The revolution found them in a different mood. Appetite was gorged, mirth had become stale, animal passion had spent its force, and men found themselves once more requiring something to engage the nobler faculties of the heart and mind.
Do we ask why, in this temper, they gained so little from William? Look at the character of the man, and you have your answer. Able, energetic, sagacious, firm and cold, he had power, even in the act of mounting the throne, to arrest the progress of reform in mid career.
The weak princes of the house of Brunswick enjoyed an advantage of a different sort, which supplied the place of talent to them. By contrast with the odious pretender of the house of Stuart they were popular; and this counter-prop upheld the power of the crown until that race became virtually extinct. So sensible of this was the purest, the ablest, and the most resolved of the friends of liberty in the reign of George II, (we speak of Mr. Shippen)—so sensible was he of the advantage which freedom has in contending with a weak prince, and an unpopular name, that he had serious thoughts of bringing in the pretender with that view.
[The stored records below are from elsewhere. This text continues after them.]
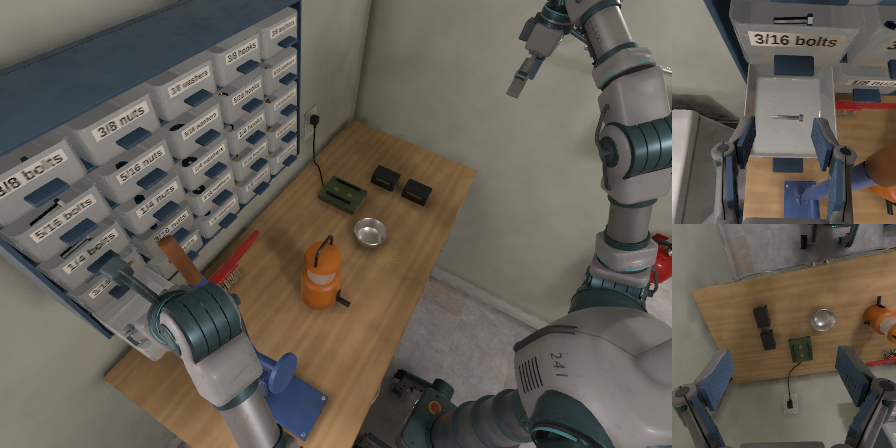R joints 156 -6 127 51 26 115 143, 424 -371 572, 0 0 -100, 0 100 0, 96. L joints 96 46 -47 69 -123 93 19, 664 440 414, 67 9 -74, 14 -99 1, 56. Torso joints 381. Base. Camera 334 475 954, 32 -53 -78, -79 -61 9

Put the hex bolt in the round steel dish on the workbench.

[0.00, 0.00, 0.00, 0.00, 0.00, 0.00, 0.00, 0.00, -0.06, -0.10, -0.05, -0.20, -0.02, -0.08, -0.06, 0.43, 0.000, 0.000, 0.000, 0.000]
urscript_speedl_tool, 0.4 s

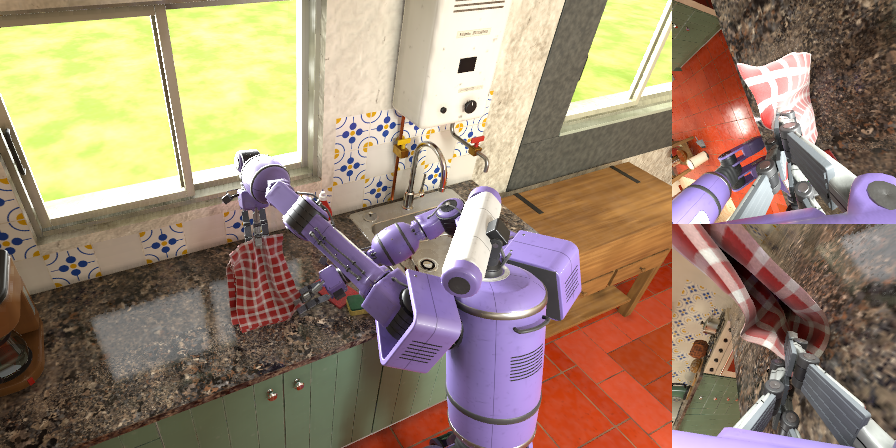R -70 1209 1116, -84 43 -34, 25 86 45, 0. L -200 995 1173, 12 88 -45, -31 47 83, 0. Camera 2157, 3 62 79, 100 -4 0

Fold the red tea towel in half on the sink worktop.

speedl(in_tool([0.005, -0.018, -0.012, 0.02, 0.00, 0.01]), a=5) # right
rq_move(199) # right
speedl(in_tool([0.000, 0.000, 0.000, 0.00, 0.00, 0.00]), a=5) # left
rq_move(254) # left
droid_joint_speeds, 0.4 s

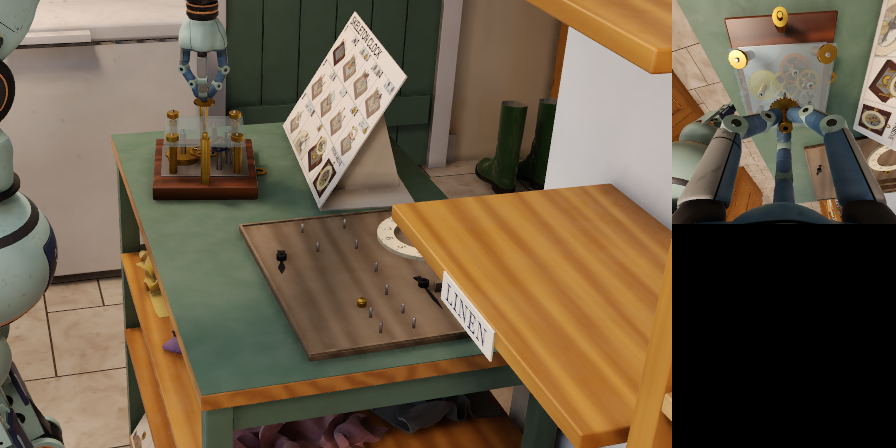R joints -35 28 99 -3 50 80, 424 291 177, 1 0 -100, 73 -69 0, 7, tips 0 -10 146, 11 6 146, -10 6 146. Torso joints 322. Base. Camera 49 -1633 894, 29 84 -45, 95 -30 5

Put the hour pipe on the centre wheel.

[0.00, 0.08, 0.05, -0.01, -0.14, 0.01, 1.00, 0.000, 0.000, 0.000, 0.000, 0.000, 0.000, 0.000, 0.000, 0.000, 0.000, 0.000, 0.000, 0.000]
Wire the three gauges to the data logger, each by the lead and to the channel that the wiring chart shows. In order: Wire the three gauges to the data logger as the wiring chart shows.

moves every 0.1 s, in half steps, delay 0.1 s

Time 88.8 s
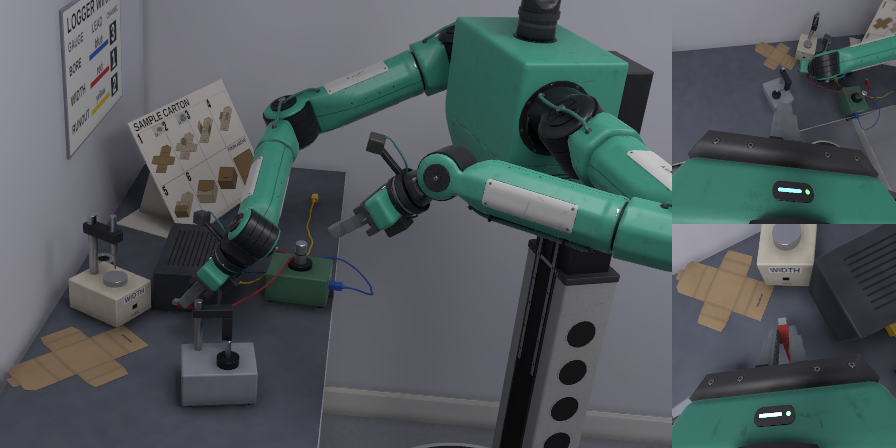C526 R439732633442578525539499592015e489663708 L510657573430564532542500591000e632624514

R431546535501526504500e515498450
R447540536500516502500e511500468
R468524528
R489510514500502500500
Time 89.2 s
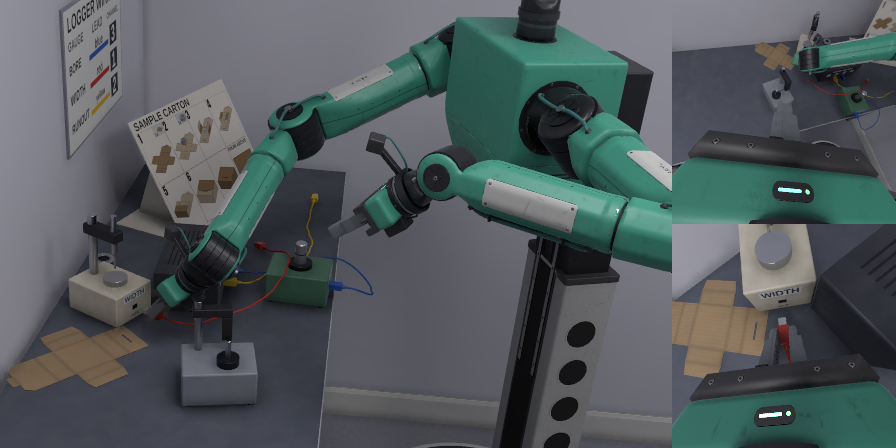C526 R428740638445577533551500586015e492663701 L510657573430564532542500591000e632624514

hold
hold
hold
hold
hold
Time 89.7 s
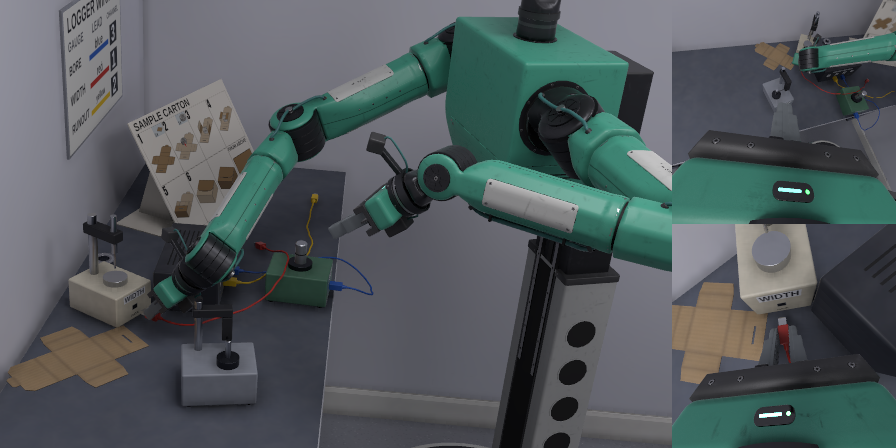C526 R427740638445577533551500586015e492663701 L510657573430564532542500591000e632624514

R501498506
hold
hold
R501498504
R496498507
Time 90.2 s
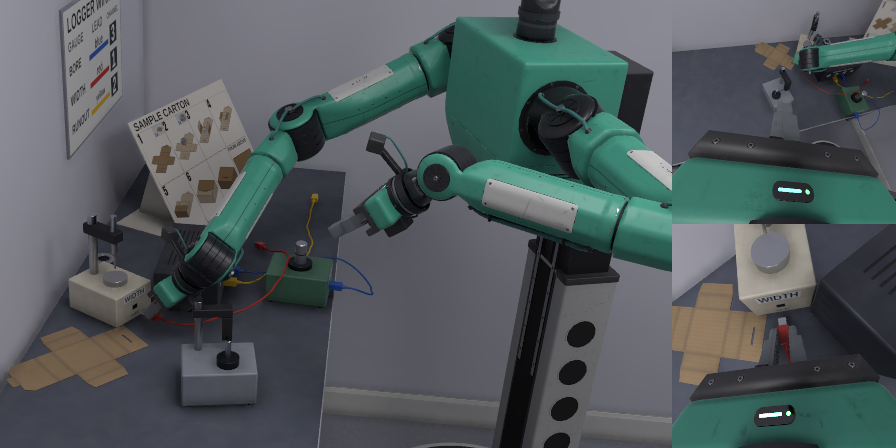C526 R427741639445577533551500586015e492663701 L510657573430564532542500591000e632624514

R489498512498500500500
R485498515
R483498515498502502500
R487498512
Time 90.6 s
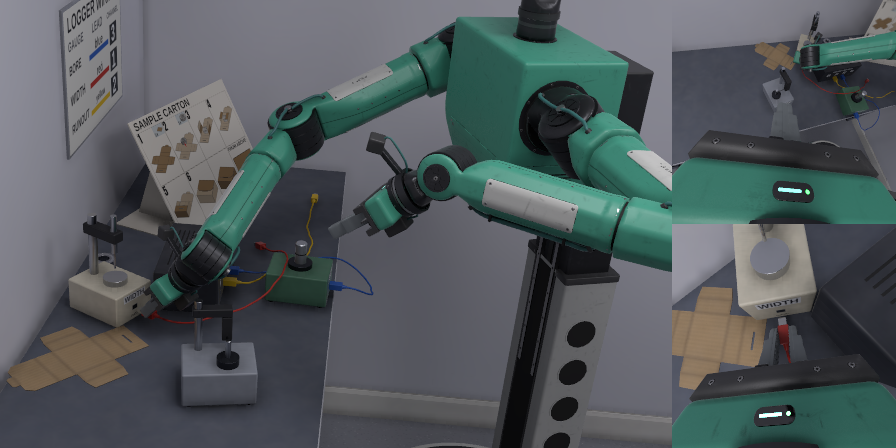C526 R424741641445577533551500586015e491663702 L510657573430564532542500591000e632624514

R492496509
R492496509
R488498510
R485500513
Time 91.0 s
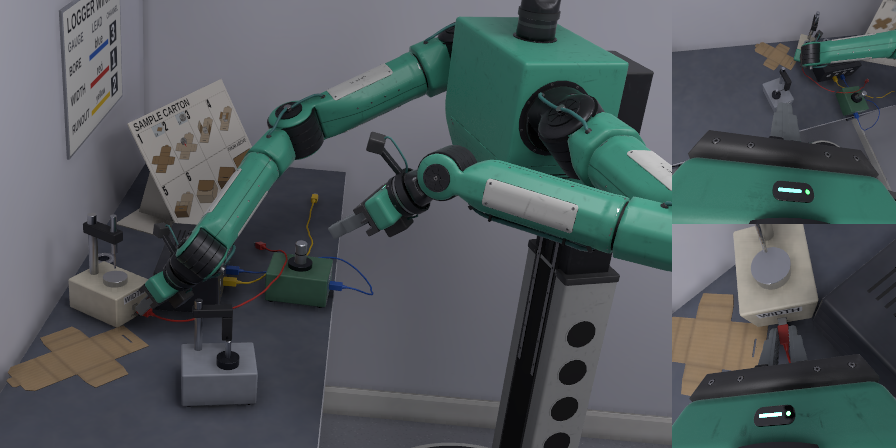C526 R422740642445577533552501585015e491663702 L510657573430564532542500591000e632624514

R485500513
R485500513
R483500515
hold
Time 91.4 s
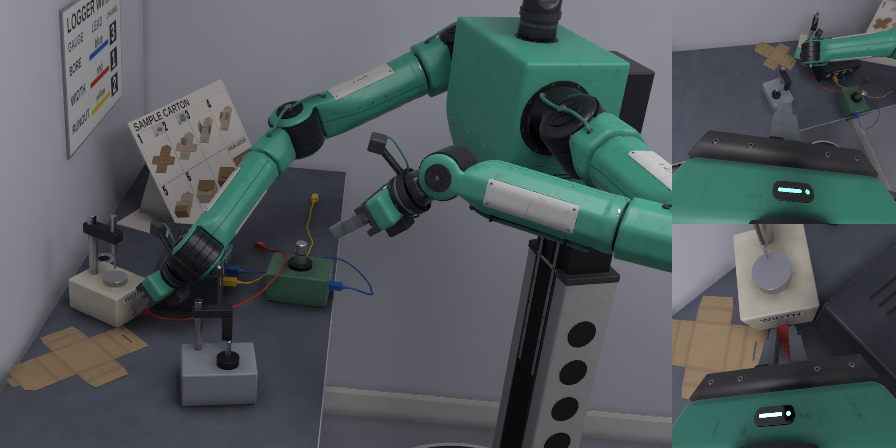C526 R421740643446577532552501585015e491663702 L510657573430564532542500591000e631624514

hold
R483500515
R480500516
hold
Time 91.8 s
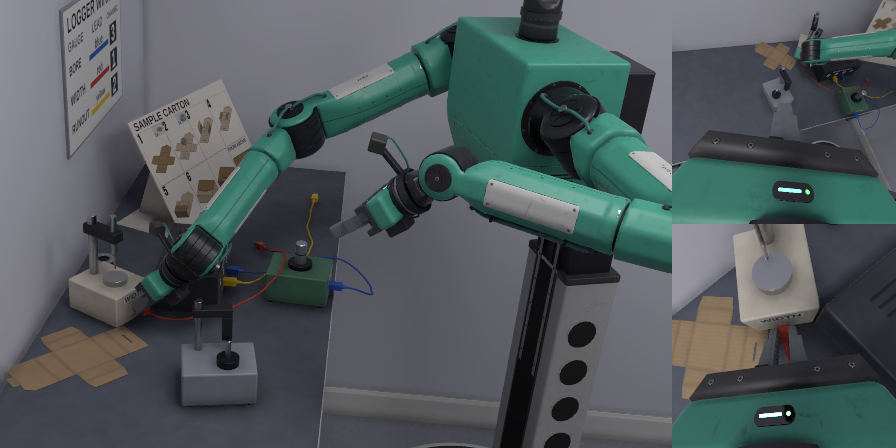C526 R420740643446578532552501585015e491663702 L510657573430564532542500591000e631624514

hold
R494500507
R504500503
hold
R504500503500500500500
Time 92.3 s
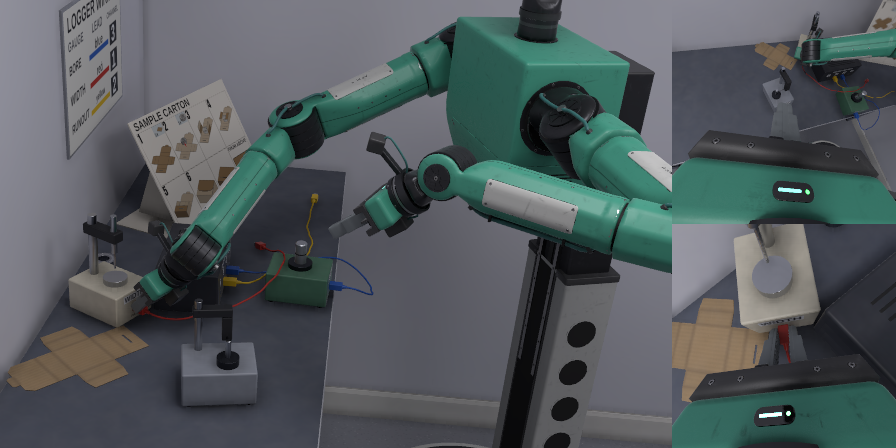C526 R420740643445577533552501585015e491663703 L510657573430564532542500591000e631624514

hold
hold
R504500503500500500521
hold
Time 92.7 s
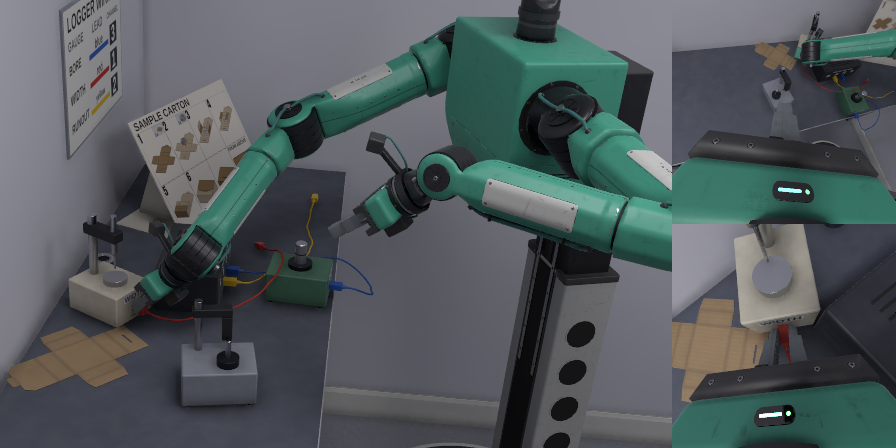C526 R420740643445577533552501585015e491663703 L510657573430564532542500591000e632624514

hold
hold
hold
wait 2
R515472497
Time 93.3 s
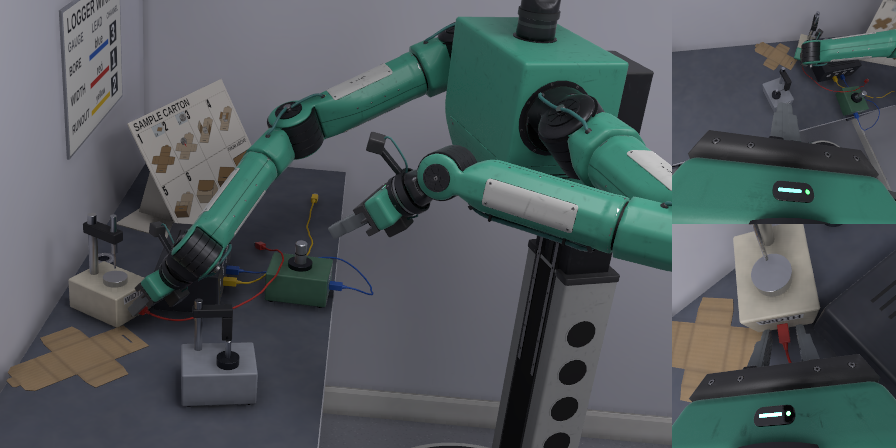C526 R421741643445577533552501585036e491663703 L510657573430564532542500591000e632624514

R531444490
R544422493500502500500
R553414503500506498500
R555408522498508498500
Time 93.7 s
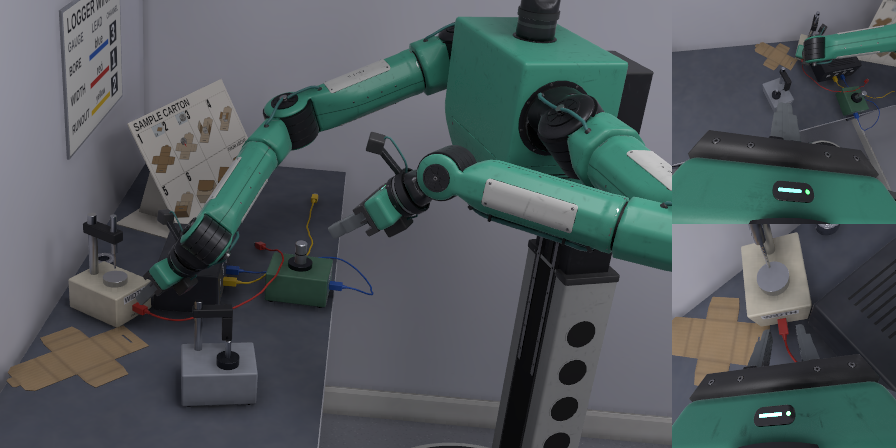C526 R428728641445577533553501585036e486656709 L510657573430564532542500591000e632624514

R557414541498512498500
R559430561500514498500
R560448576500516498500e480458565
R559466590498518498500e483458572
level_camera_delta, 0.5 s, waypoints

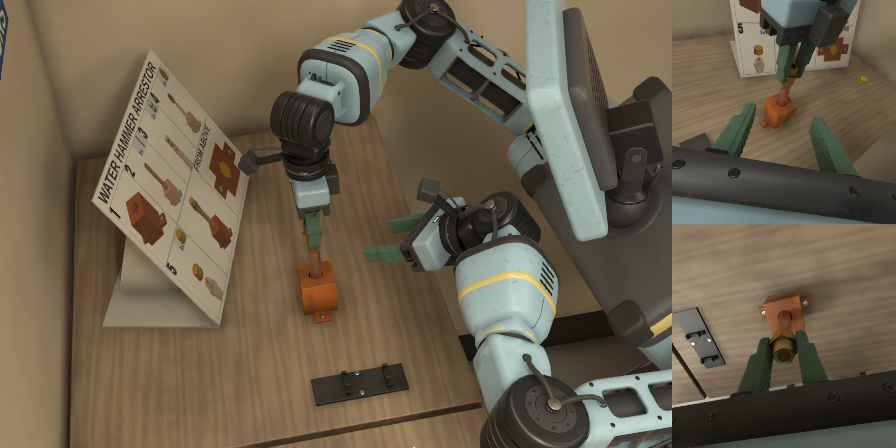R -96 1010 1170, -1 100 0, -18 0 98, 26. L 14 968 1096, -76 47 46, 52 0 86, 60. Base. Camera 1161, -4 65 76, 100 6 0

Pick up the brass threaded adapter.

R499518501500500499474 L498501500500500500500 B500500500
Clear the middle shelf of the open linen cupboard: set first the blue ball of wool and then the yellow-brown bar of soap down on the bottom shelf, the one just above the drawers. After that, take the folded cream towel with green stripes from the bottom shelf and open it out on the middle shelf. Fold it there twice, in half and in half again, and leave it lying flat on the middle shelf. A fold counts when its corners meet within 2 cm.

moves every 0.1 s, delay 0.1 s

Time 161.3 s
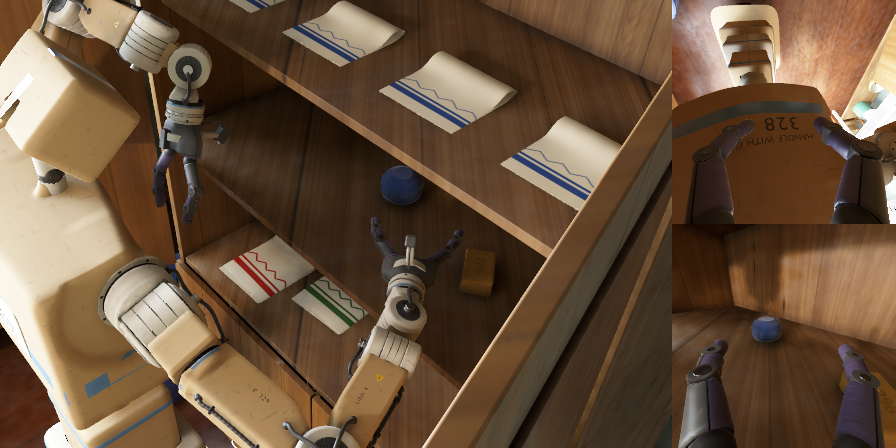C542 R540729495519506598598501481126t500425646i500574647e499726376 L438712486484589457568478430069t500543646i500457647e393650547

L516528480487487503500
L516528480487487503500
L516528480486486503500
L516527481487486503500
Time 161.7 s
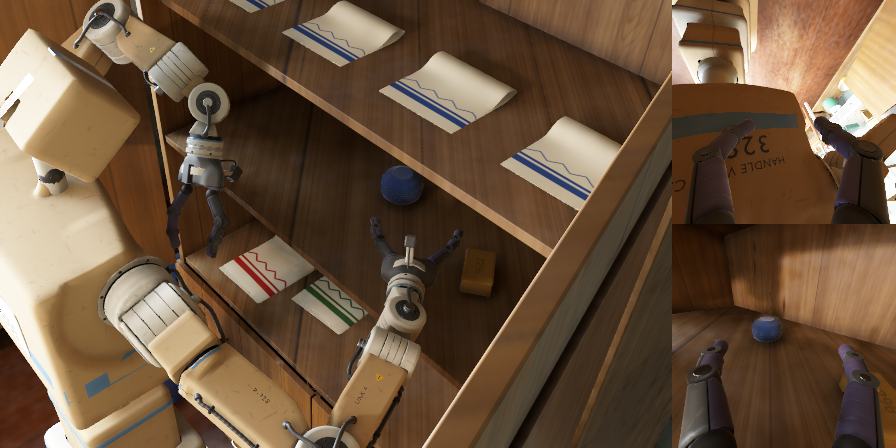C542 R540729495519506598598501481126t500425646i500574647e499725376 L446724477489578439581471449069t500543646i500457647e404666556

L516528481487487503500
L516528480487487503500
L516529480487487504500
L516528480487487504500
But the house of Stuart passed off the stage; the bugbear of a popish succession was removed; the cant of the "great and glorious revolution" went out of fashion; and people instead of looking back to that, took leave to look forward to something better. Our own revolution was the first fruit of this change in public sentiment. That which was preparing in England was arrested by the horrors of the premature explosion in France. But that interruption of its progress was but temporary, and it is now finding its consummation under the reign of one who, having passed from first to second childhood, without ever being a man, seems fitted by Providence for the place to which the order of succession called, and in which the order of events required him.